Vistry Group (LON: VTY), a leading UK housebuilder, issued a profit warning that sent its shares plummeting by 35% in early Tuesday trading.
Vistry shares are now trading around the 843p mark, their lowest level since December 2023.
The plunge comes after the company revealed that cost projections for nine of its developments in the South Division had been significantly understated.
“The total full-life cost projections to complete 9 out of its 46 developments, including some large-scale schemes, have been understated by c. 10% of the total build costs,” the company said.
The revised estimates have resulted in a reduction of approximately £80 million in expected adjusted profit before tax for the current fiscal year (FY24).

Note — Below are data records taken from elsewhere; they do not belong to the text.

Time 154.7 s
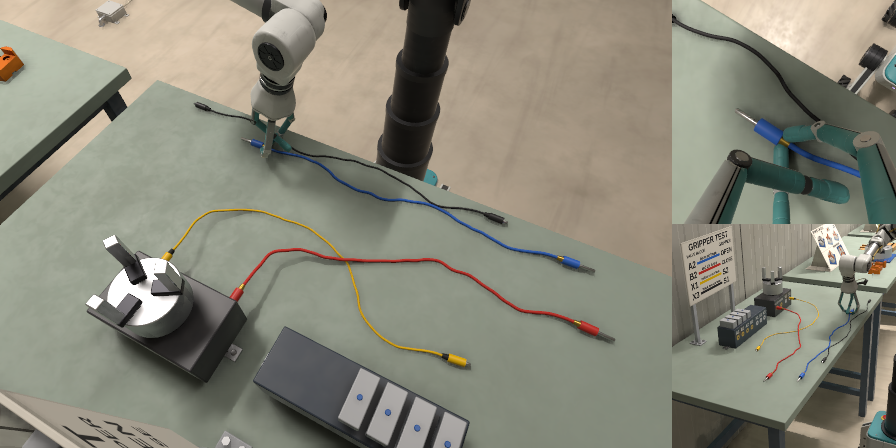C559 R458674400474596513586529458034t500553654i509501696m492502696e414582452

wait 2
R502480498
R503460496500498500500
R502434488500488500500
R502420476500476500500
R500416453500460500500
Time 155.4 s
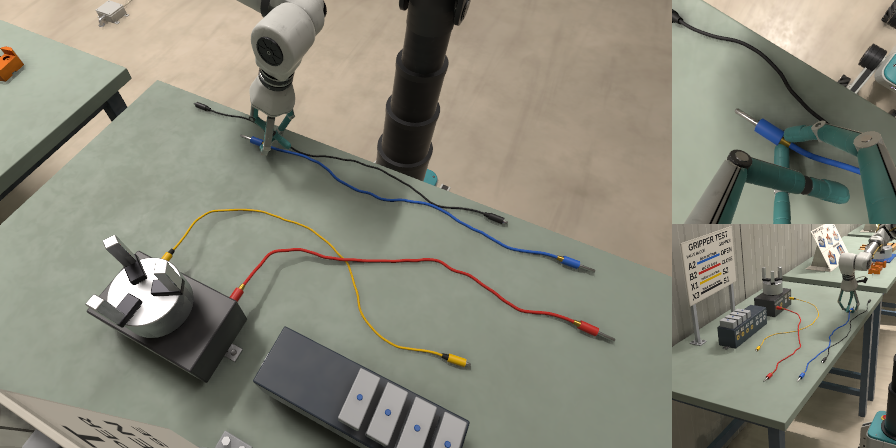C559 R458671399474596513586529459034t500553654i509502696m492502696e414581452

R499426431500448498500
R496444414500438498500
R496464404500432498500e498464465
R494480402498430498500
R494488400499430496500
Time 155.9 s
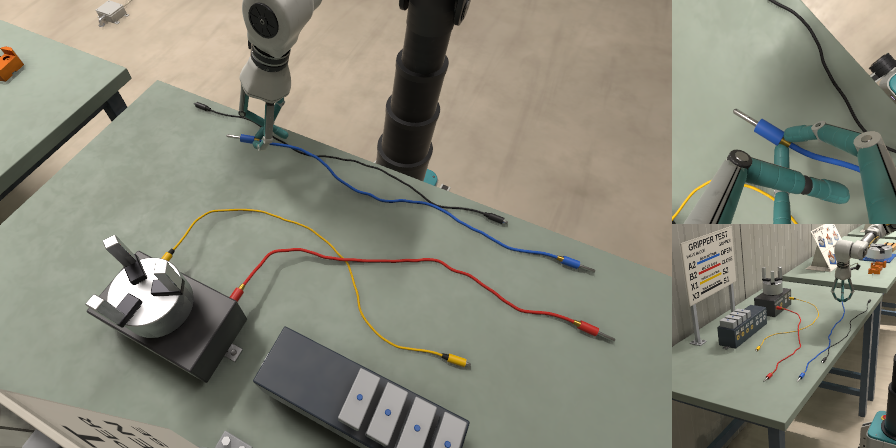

The impact will also extend into the following two years, with estimated reductions of £30 million in FY25 and £5 million in FY26.
“The reduction in expectations in these three years relates to overall cost estimates across the full life of the developments,” added the company.
As a result, Vistry said it now expects adjusted profit before tax in FY24 to be around £350 million.
Vistry attributed the issue to problems within the South Division and has announced changes to the management team. An independent review is also underway to investigate the root causes of the cost underestimations.
Despite the profit warning, Vistry remains confident in its overall strategy and continues to target a net cash position and a strong increase in high-quality mixed-tenure housing. The company also reaffirmed its commitment to a £130 million share buyback program.